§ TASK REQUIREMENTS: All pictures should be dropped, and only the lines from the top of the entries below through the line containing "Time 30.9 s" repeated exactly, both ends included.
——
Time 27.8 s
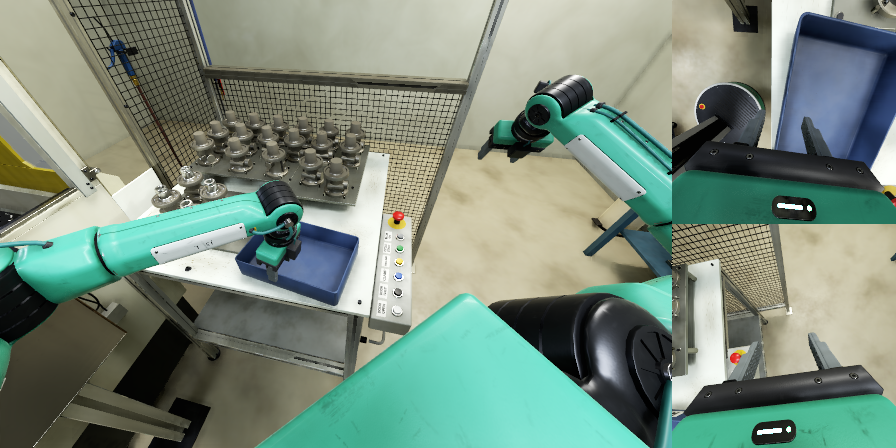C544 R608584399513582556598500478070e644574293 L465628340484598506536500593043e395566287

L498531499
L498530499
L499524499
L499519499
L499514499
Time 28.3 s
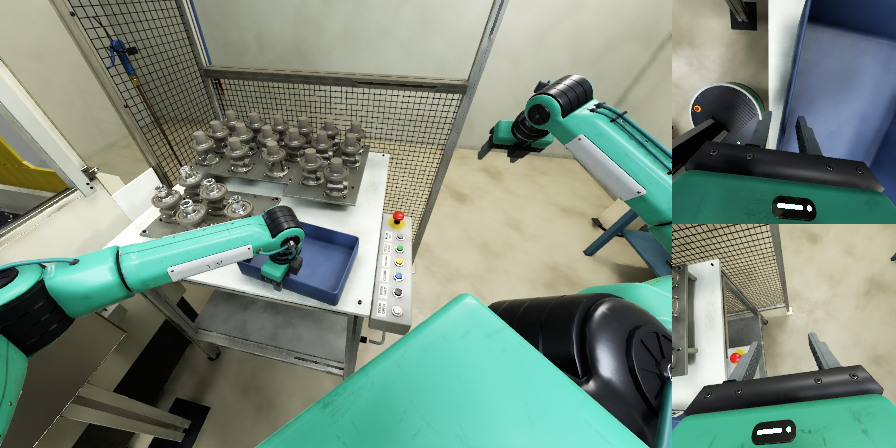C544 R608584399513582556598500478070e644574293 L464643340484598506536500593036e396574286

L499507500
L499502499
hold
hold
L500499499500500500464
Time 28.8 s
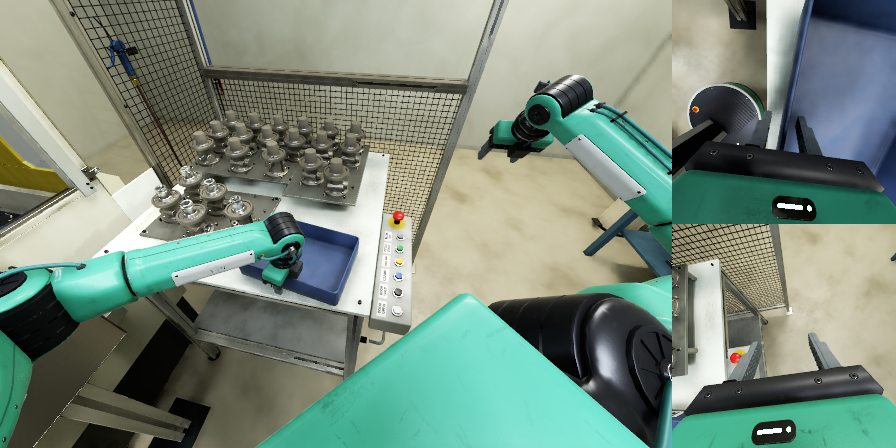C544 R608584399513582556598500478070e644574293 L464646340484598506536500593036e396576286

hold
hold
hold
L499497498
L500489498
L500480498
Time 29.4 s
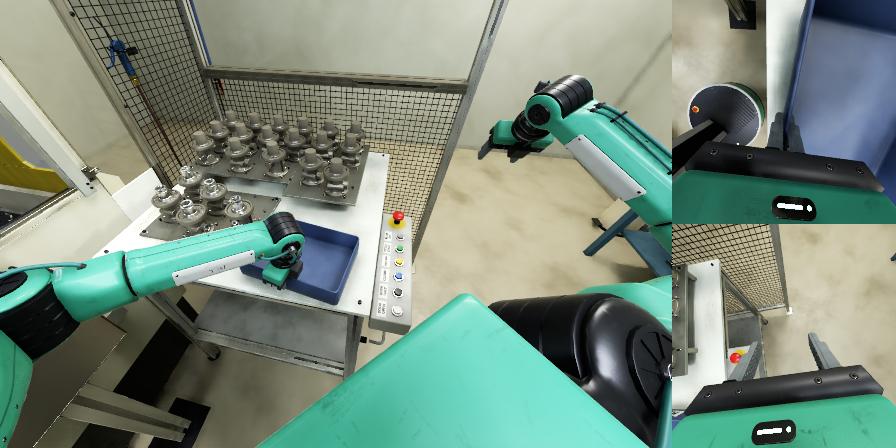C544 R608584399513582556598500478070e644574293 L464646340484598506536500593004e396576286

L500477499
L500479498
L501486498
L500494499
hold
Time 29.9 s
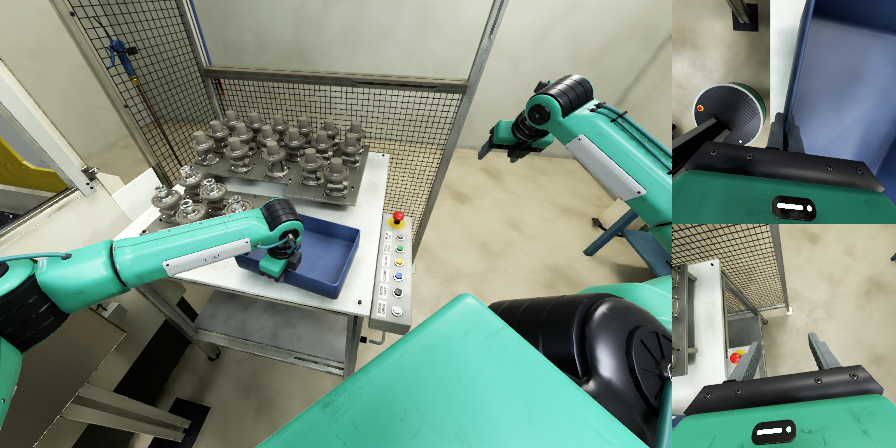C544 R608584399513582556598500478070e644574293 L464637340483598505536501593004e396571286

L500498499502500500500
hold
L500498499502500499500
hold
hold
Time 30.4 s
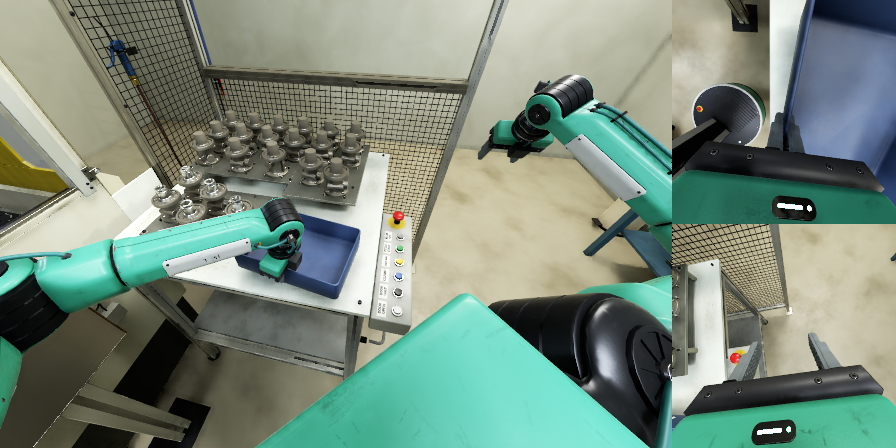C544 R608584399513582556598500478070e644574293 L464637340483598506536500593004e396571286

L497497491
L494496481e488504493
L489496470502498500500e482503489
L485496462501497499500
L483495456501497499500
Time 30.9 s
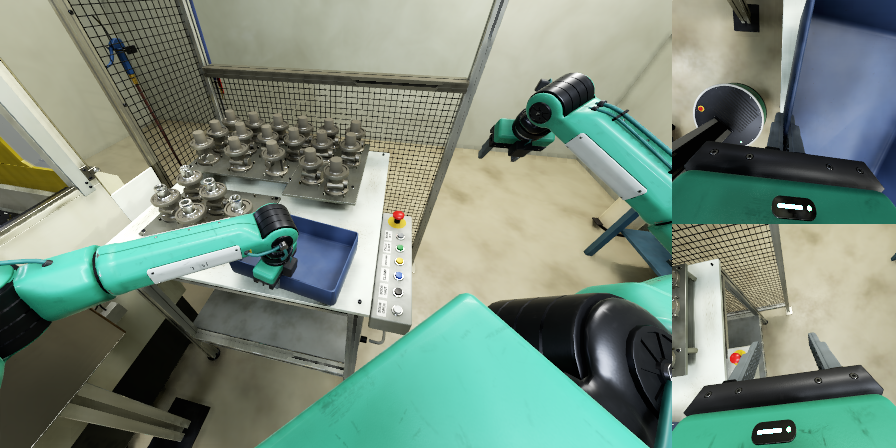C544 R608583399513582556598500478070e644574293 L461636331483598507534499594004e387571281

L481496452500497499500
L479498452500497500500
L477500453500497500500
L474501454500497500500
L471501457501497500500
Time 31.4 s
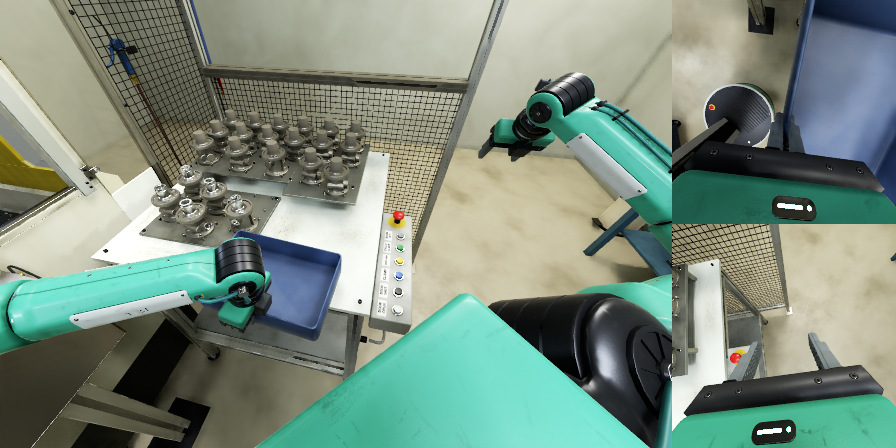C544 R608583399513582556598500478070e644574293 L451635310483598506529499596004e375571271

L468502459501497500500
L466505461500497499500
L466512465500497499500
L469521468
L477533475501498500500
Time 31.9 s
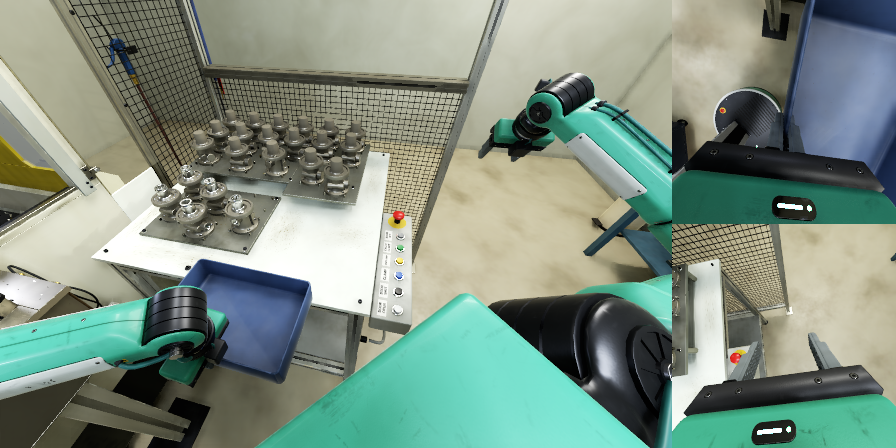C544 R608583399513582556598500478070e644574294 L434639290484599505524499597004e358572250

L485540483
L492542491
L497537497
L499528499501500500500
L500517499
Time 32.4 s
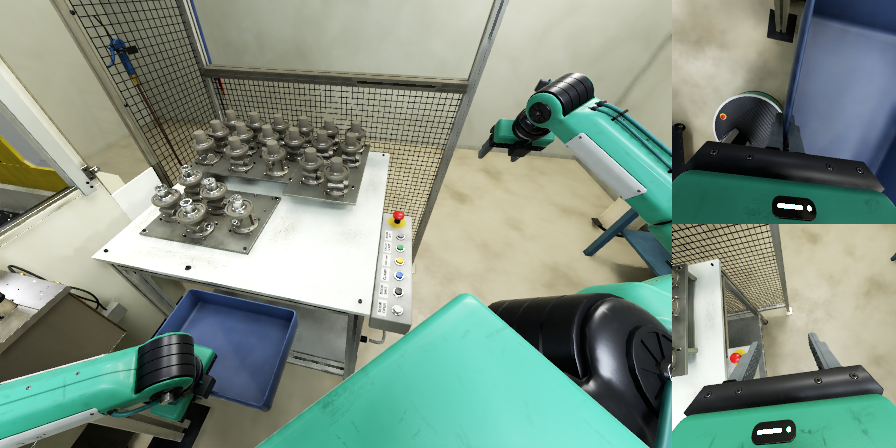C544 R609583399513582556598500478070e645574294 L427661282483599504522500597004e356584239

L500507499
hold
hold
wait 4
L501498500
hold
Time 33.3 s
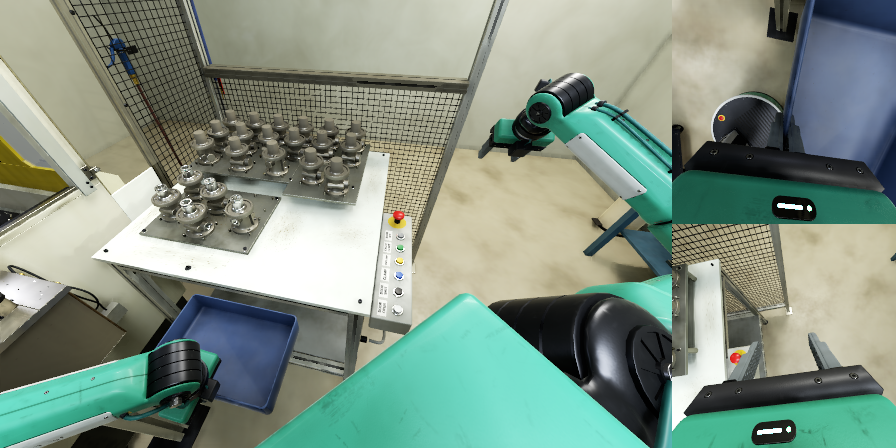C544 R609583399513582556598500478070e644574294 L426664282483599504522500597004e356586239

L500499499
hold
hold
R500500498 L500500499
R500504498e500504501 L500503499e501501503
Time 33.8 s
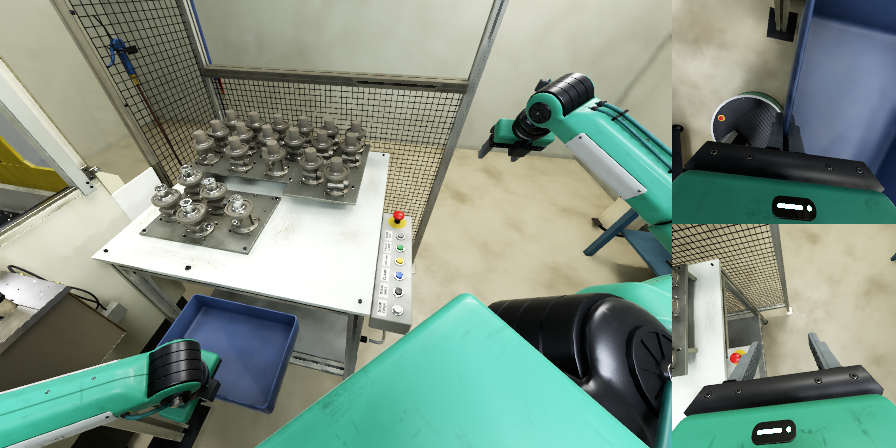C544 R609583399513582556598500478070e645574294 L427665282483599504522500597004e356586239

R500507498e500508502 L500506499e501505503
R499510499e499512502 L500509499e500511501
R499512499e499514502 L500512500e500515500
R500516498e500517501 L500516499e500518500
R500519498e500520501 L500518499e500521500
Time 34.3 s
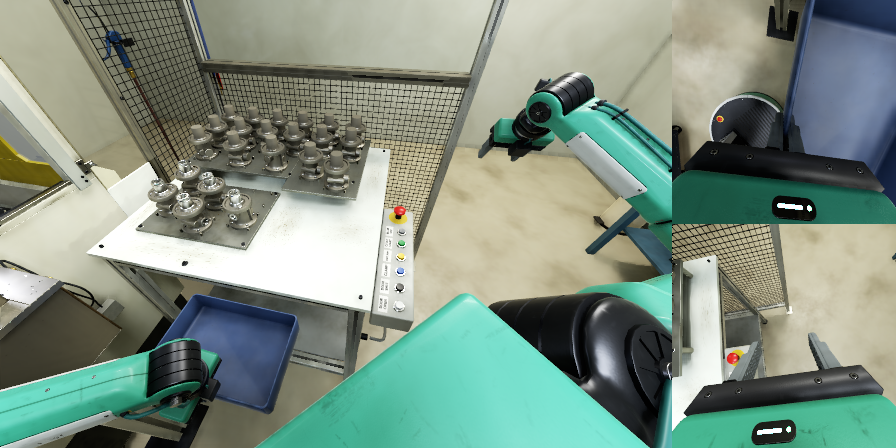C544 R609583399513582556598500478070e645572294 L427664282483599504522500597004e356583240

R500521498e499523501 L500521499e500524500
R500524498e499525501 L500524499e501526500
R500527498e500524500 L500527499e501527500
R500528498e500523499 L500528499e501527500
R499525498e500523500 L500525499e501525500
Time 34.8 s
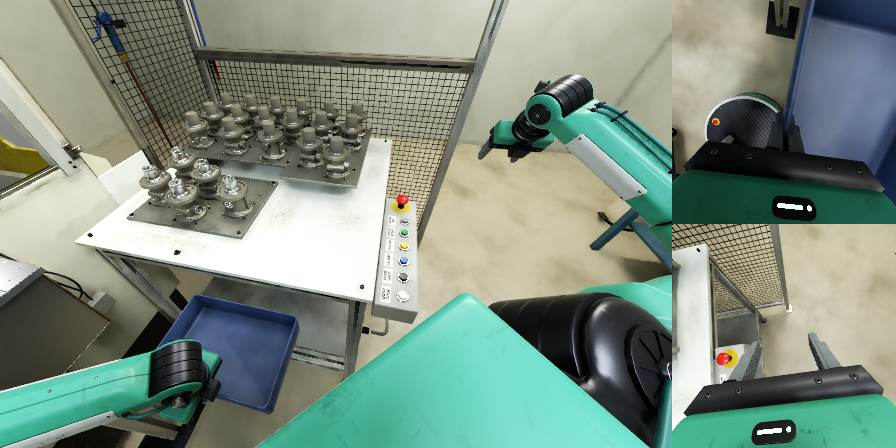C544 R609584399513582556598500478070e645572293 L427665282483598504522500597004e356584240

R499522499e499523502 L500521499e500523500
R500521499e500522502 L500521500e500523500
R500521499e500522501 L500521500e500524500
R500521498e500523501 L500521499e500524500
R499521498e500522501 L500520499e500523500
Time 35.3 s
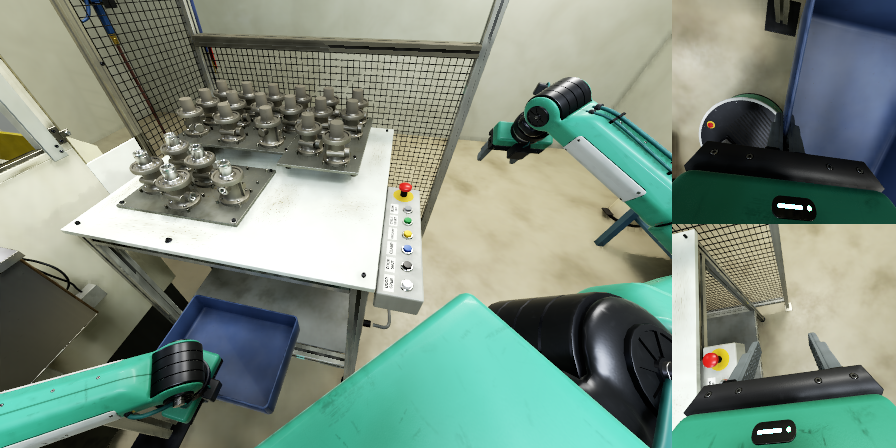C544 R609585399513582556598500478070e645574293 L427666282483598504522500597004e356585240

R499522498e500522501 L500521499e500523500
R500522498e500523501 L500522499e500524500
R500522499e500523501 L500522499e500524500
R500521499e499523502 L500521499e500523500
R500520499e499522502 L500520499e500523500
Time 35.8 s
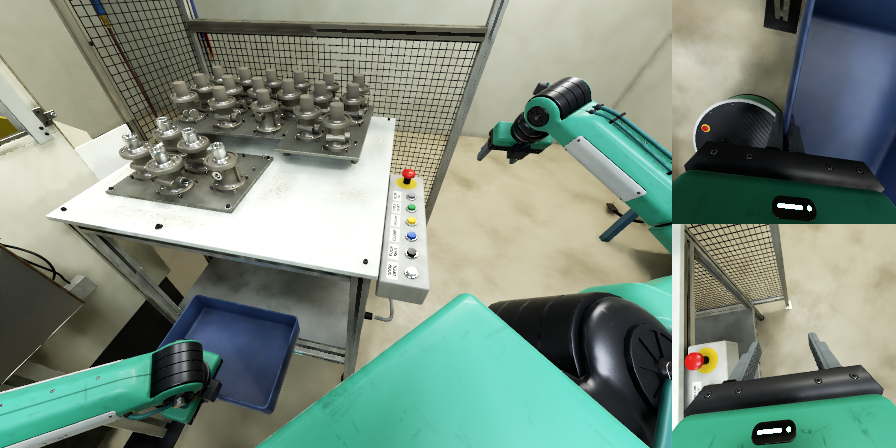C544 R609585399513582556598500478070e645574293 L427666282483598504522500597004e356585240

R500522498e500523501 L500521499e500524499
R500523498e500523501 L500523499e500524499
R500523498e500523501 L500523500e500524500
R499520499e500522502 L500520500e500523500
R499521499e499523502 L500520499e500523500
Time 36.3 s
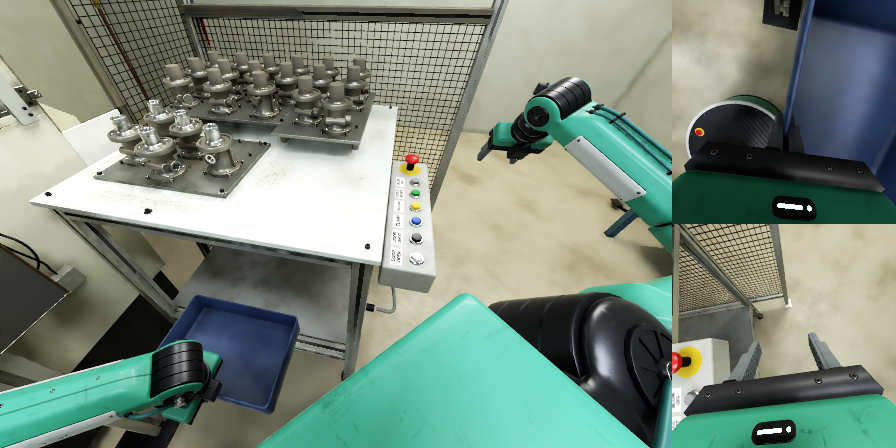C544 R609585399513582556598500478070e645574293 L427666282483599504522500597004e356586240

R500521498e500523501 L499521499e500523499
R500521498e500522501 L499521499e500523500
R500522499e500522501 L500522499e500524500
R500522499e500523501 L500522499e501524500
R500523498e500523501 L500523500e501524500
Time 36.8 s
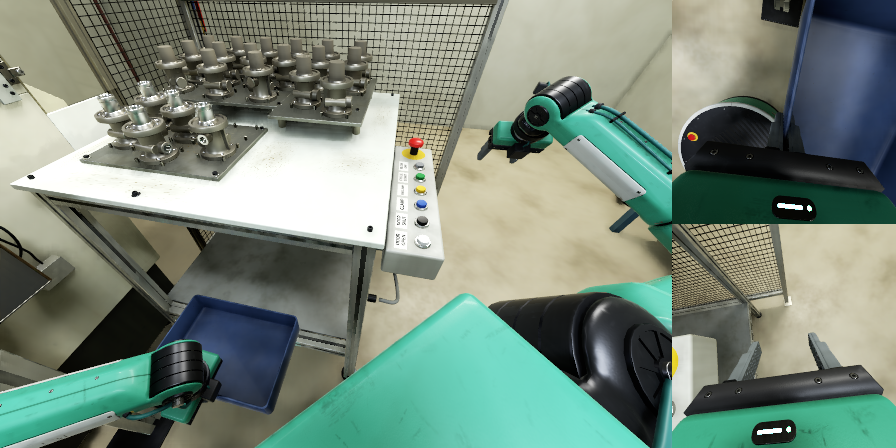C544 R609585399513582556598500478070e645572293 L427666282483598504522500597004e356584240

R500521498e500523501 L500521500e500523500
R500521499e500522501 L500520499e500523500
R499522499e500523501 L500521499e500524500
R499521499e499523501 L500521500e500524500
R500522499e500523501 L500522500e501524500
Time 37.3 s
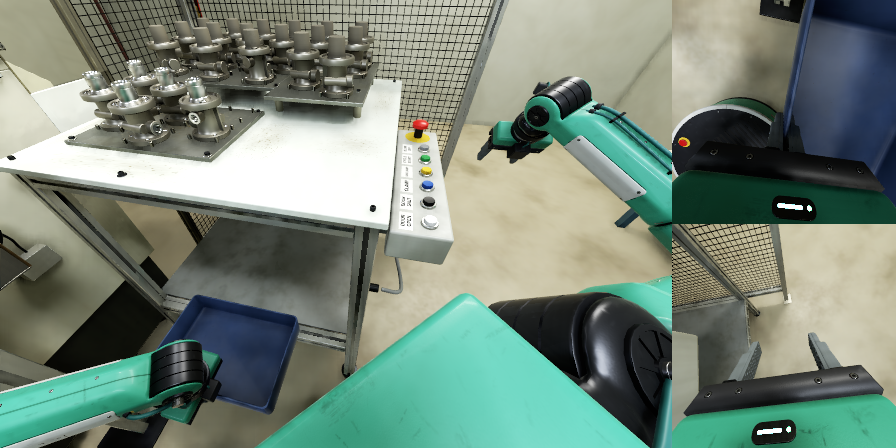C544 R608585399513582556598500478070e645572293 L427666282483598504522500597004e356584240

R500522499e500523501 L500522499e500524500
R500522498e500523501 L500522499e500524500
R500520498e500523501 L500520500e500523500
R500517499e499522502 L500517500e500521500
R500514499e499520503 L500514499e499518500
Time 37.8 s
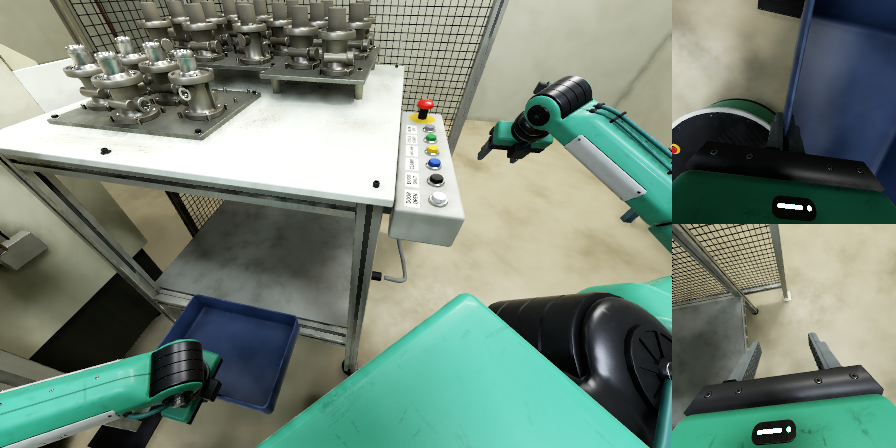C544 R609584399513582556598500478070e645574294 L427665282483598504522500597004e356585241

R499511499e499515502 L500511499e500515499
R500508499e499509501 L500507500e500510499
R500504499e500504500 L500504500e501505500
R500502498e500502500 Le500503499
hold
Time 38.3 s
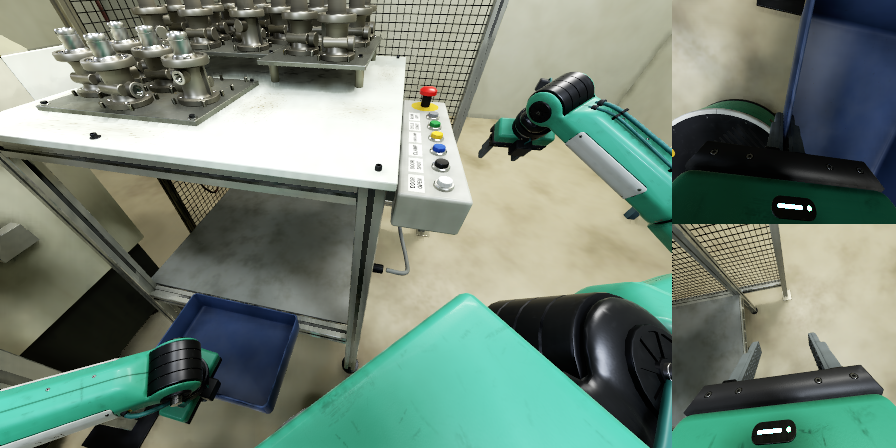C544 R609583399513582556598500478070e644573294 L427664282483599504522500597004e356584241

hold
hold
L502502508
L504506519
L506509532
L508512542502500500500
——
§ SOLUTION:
Time 27.8 s
C544 R608584399513582556598500478070e644574293 L465628340484598506536500593043e395566287

L498531499
L498530499
L499524499
L499519499
L499514499
Time 28.3 s
C544 R608584399513582556598500478070e644574293 L464643340484598506536500593036e396574286

L499507500
L499502499
hold
hold
L500499499500500500464
Time 28.8 s
C544 R608584399513582556598500478070e644574293 L464646340484598506536500593036e396576286

hold
hold
hold
L499497498
L500489498
L500480498
Time 29.4 s
C544 R608584399513582556598500478070e644574293 L464646340484598506536500593004e396576286

L500477499
L500479498
L501486498
L500494499
hold
Time 29.9 s
C544 R608584399513582556598500478070e644574293 L464637340483598505536501593004e396571286

L500498499502500500500
hold
L500498499502500499500
hold
hold
Time 30.4 s
C544 R608584399513582556598500478070e644574293 L464637340483598506536500593004e396571286

L497497491
L494496481e488504493
L489496470502498500500e482503489
L485496462501497499500
L483495456501497499500
Time 30.9 s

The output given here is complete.